Addtime: 2026-01-17 Clicknum

Design of Photovoltaic/Wind Energy Complementary DC Operating Power Supply System

With the deep advancement of the "double carbon" goal and the rapid development of new energy technology, photovoltaic (PV) and wind energy, as clean and renewable energy sources, have been widely applied in power supply systems. The DC operating power supply system, as the core power guarantee for electrical equipment such as substations, industrial control systems, and communication base stations, has strict requirements for stability, continuity, and reliability. The PV/wind energy complementary DC operating power supply system integrates the advantages of PV and wind energy—making up for the intermittency and volatility of single new energy power generation through mutual complementarity—and combines energy storage technology and intelligent control strategies to construct a stable, efficient, and low-carbon DC power supply solution. Based on national standards such as GB/T 19939-2005 and DL/T 781-2010, this article elaborates on the system architecture, core design points, control strategies, and application cases of this complementary system, providing a standardized design reference for the popularization of new energy in DC operating power supply fields.

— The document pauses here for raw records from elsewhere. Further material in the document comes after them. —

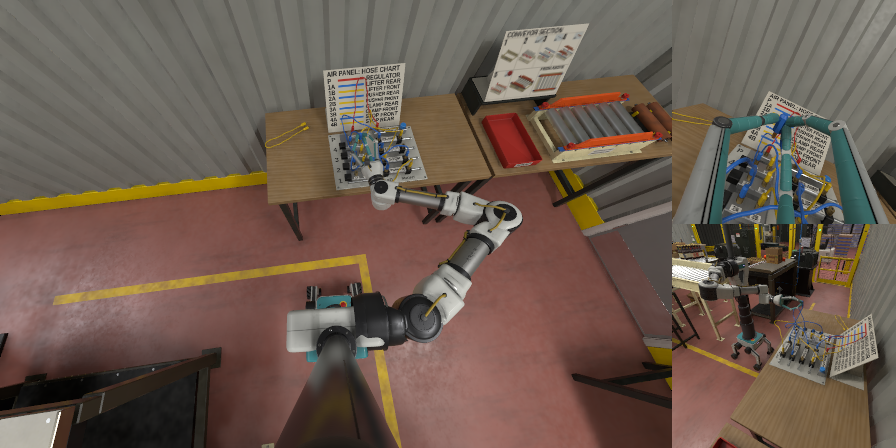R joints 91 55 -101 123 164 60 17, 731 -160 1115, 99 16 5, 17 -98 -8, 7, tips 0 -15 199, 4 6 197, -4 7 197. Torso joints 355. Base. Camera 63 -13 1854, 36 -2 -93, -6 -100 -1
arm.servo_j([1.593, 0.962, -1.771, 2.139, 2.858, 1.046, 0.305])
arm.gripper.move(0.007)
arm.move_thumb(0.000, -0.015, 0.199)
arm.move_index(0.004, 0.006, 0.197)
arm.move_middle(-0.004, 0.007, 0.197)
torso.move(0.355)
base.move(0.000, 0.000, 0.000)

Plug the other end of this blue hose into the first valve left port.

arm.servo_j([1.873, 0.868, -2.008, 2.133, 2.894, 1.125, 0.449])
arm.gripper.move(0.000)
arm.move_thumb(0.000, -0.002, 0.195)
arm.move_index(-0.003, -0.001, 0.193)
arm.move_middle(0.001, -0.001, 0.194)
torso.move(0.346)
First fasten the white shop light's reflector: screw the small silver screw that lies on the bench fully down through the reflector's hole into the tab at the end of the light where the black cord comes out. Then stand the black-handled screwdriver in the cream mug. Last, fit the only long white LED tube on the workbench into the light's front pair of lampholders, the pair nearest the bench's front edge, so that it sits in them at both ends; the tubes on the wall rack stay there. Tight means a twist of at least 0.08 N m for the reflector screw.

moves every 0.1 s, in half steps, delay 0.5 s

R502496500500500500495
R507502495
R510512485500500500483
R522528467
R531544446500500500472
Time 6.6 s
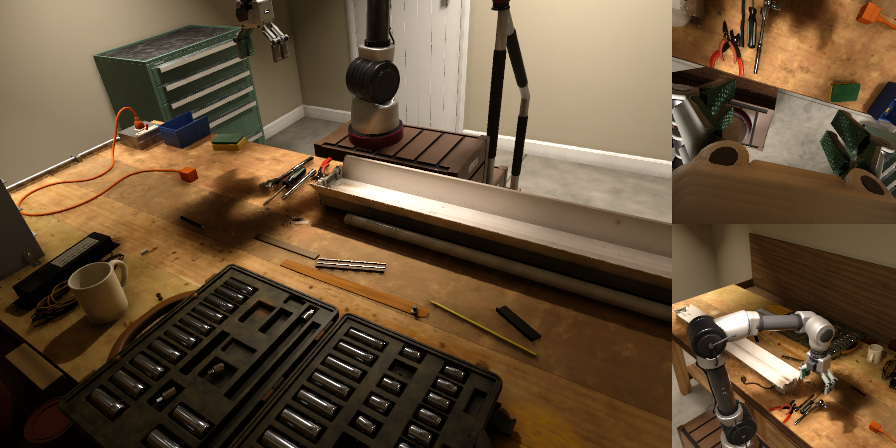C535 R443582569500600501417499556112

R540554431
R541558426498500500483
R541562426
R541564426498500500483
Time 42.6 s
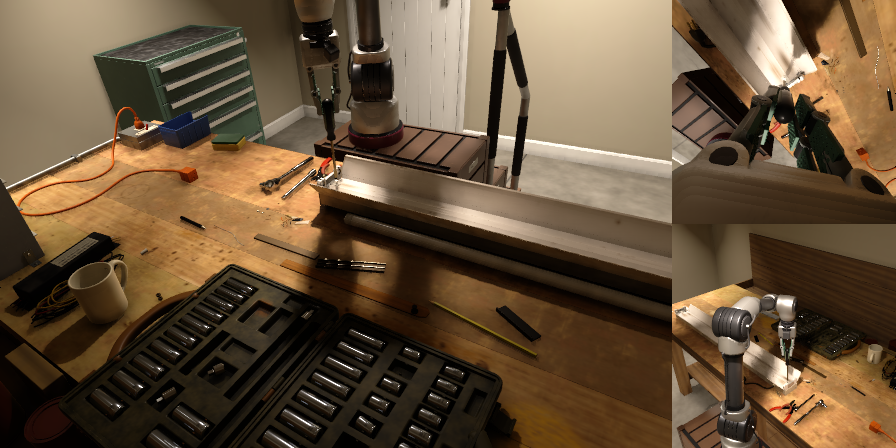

Note: The following design scheme is applicable to outdoor and semi-outdoor scenarios such as rural substations, remote communication base stations, and industrial field operations, supporting 110V/220V DC operating loads. The system design must comply with new energy power generation, energy storage safety, and DC power supply technical requirements, and be implemented by professional electrical engineers.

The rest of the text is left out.